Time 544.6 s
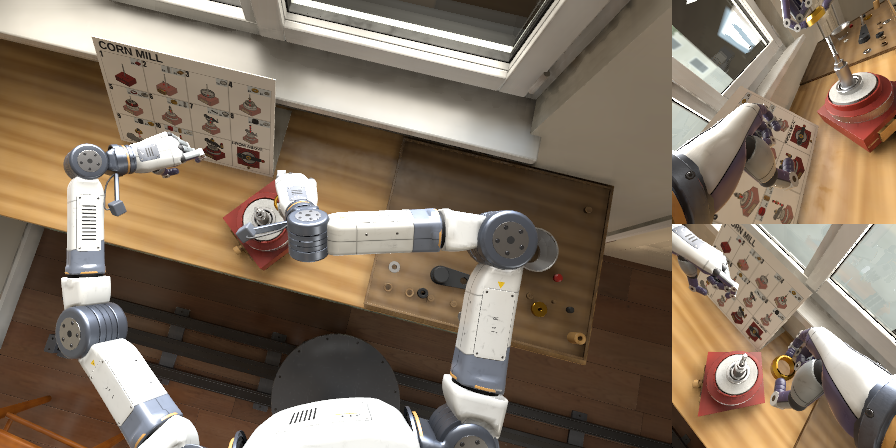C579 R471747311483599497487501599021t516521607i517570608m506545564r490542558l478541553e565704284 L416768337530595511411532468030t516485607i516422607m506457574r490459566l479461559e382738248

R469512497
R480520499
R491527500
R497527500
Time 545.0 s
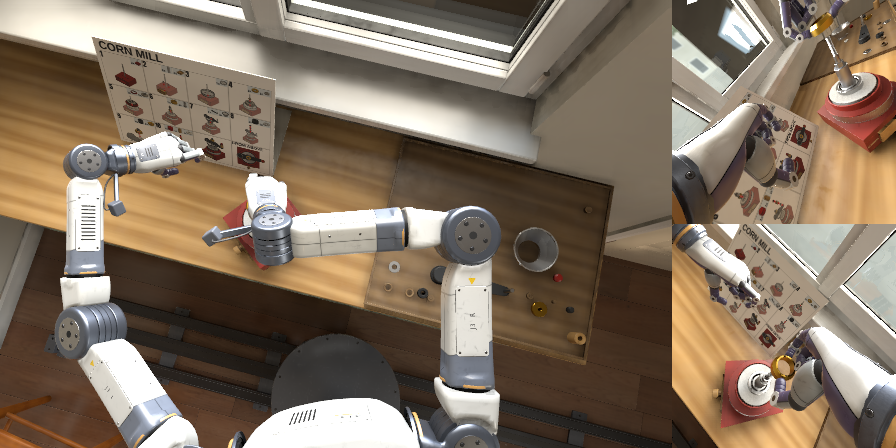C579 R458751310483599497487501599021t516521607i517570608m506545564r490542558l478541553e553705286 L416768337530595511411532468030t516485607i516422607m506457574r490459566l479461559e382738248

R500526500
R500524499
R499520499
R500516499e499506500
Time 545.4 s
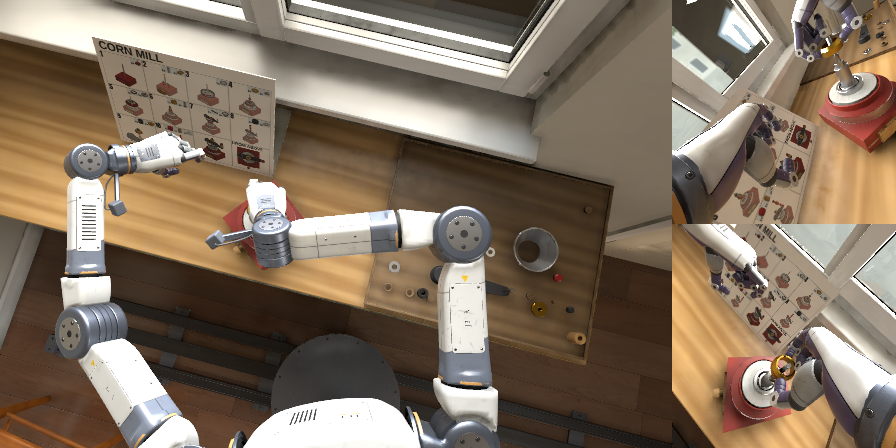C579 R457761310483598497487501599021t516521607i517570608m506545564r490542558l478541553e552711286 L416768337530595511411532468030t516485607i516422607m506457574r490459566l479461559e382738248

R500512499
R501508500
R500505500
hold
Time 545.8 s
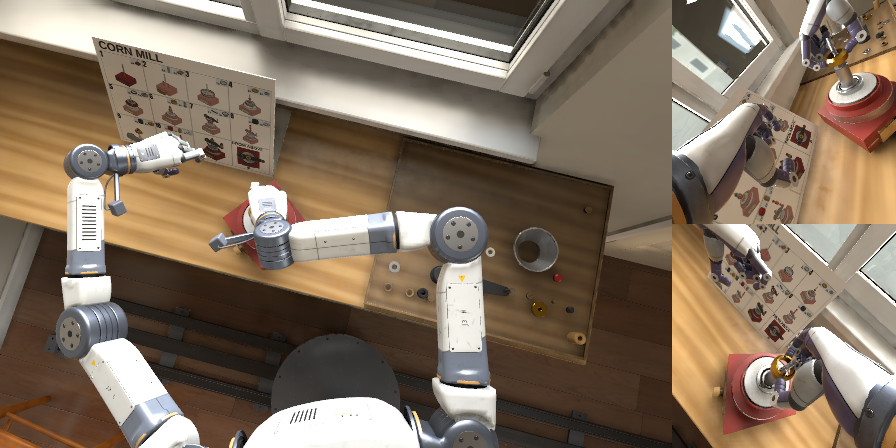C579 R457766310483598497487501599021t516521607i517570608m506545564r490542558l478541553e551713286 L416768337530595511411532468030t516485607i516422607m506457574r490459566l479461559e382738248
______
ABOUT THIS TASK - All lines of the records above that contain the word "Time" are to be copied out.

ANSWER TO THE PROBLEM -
Time 544.6 s
Time 545.0 s
Time 545.4 s
Time 545.8 s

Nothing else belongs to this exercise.